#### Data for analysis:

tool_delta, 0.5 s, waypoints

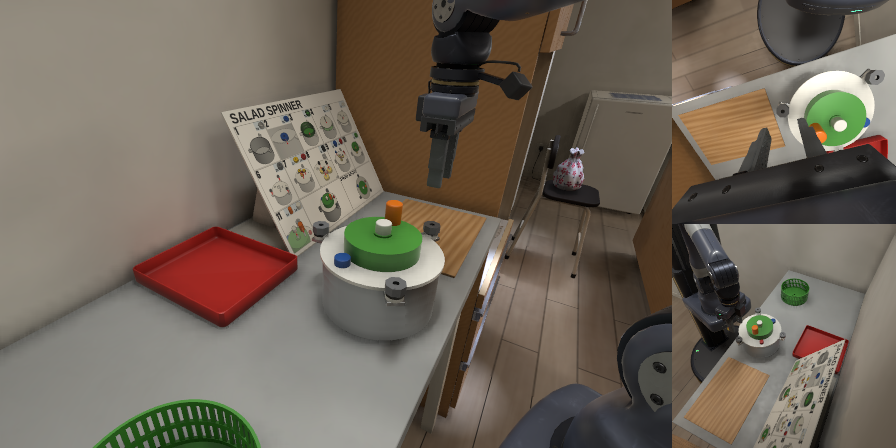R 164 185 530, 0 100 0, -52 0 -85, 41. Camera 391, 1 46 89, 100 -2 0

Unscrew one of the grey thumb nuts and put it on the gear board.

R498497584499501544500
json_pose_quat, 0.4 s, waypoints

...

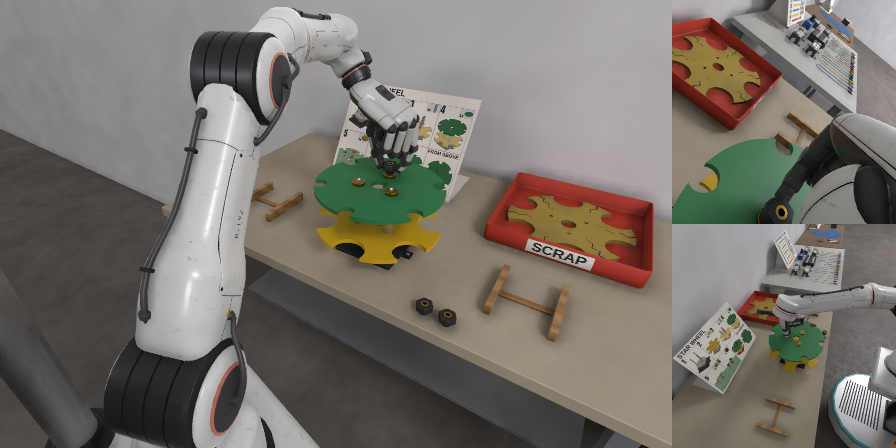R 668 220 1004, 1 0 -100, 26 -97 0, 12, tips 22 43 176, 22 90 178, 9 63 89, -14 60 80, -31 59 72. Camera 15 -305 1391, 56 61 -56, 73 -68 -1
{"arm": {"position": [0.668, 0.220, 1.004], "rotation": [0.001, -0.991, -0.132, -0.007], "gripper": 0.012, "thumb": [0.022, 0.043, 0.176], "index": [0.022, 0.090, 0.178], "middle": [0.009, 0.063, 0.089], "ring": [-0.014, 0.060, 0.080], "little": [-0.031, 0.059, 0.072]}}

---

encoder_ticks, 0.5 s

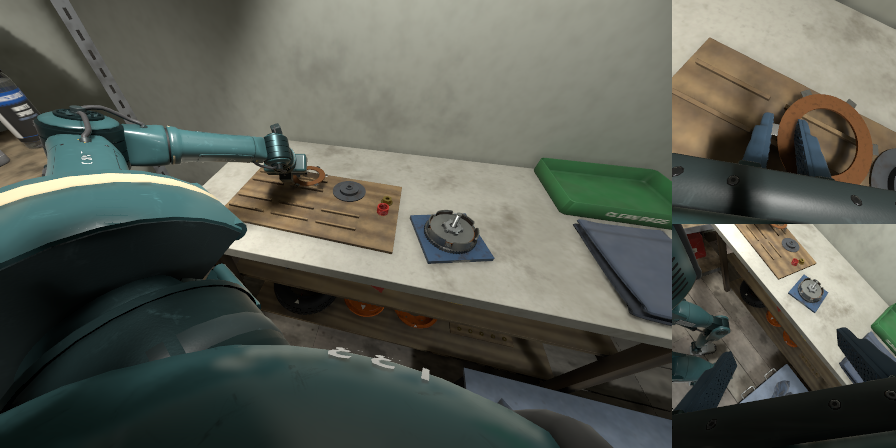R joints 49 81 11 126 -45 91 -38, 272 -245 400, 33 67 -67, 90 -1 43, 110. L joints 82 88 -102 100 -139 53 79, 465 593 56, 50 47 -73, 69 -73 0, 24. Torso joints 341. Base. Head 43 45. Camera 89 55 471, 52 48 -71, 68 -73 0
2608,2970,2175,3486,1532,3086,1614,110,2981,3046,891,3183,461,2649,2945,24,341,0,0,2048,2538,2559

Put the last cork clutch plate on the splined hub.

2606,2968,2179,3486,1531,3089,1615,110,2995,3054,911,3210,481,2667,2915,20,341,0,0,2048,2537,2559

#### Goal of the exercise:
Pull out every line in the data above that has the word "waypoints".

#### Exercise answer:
tool_delta, 0.5 s, waypoints
json_pose_quat, 0.4 s, waypoints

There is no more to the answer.